Nightmares For Sawyers

  My favorite bookshop prices everything three dollars.  The place is a bit of a danger to me.  I must enforce a browsing mode that is normally active in the usual commercial habitat of a book, but seems to become confused by plenty.  Sort of a risk of intellectual obesity (or is it ostentation?)  Anyhow, I was there yesterday as I am a number of times a week, and I spied on one of its shelves a book that concerned itself with the subject of  communication between birds and primitive cultures.  At the moment I looked at the book I was thrown back to this philosophy book I read a few years ago, Passing Strange And Wonderful, wherein its author spoke of many aspects of the ecology of habitat, various modes of human behavior, and their interactivity.  So then I put the book on the shelf, and realized for the (counting...) time that I could not agree with the promise of the book, though its premise is exciting.  
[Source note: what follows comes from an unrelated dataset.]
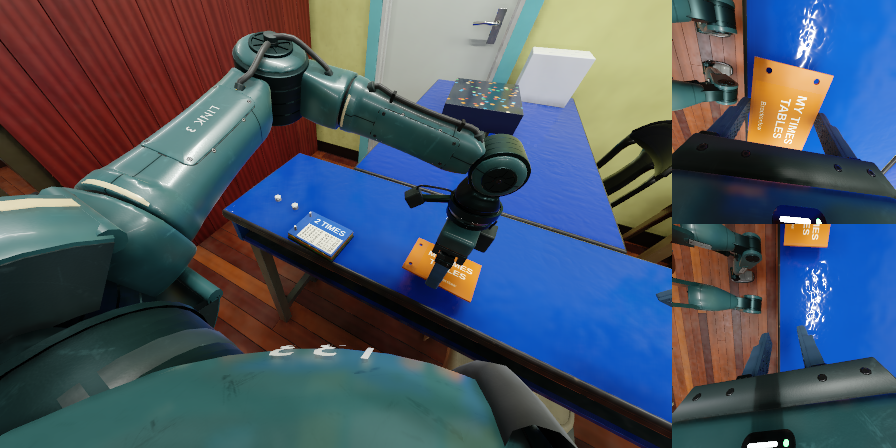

One thing that I wholeheartedly agree with, nevermind the absurd illusions of some researchers, is that human beings and the natural world share a mutual will to communicate.  As to the terms of the language and the intentions of both parties, I think I need not pretend an opinion.  Clearly birds do not indicate to me, in their manner of greeting the human animal, a heartfelt hello, that if only I could understand the chirps, I would instantly recognize (and chirp back?)  Clearly the ecosystem, whatever your desire to name it something erotic, does not lovingly regard its inhabitants as "part of it all."  I was sitting at the Hardware Store, and staring out of my windshield thinking about all of this today, such that when I exited my car I realized that all the people within eyeshot of me, were startled to see that that guy finally decided to DO domething.  And what I was thinking was this:  the specific manner, and the quality of the data therin, of other cultures between species communications don't matter so much to me, as the teaching moment feeling that the seeming fact of their claims gives me.  There exists a ecological utilitarianism in the theory of these phenomenons. The idea of their claim of communication between bird and man is as potent as its proof to me. And useful.  But why?

  I recall accounts of Inuit having the ability to somehow read in the clouds and sky at certain times of day patterns that suggested very far off landscapes in some kind of fata morgana/atmospheric lensing.  In any case, this gave certain Inuit an advantage for survival and certainly a form of information that I wouldn't otherwise have heard or dreamed of.  How in the world could you see over the horizon by looking into the sky?   My sense about such phenomena (unproven) is that they are possible.  A mirage, after all, allows you to see very far through some kind of hot air lensed by the scalding desert floor.    It does not matter specifically whether such abilities could be relearned by we moderns or not, just as it does not matter that we are all not fire walkers, or monks with the ability to do the mamba with our heartbeat.  The fact of the human potential, and fruit of human focus, is the talking point here, and that's my rather unscientific take on the Inuit thing.  In situ, Alaska, all respect due to Mr. John Wayne, there COULD exist a fairly provacative atmosphere for the production of desperate measures in human behavior, and especially that paticular human favorite: the extension of the senses.  How then, in other circumstances of the human condition, are things favorable for the stopping, and smelling of roses of a different name?  For example, some kind of geographical information that birds may give to one another and therefore give to you, if you needed that information.  And some kind of verbal aknowledgement one might give a bird that he has something it might like to eat, or fair warning of a hawk that could kill it.  Necessity might mother something along those lines.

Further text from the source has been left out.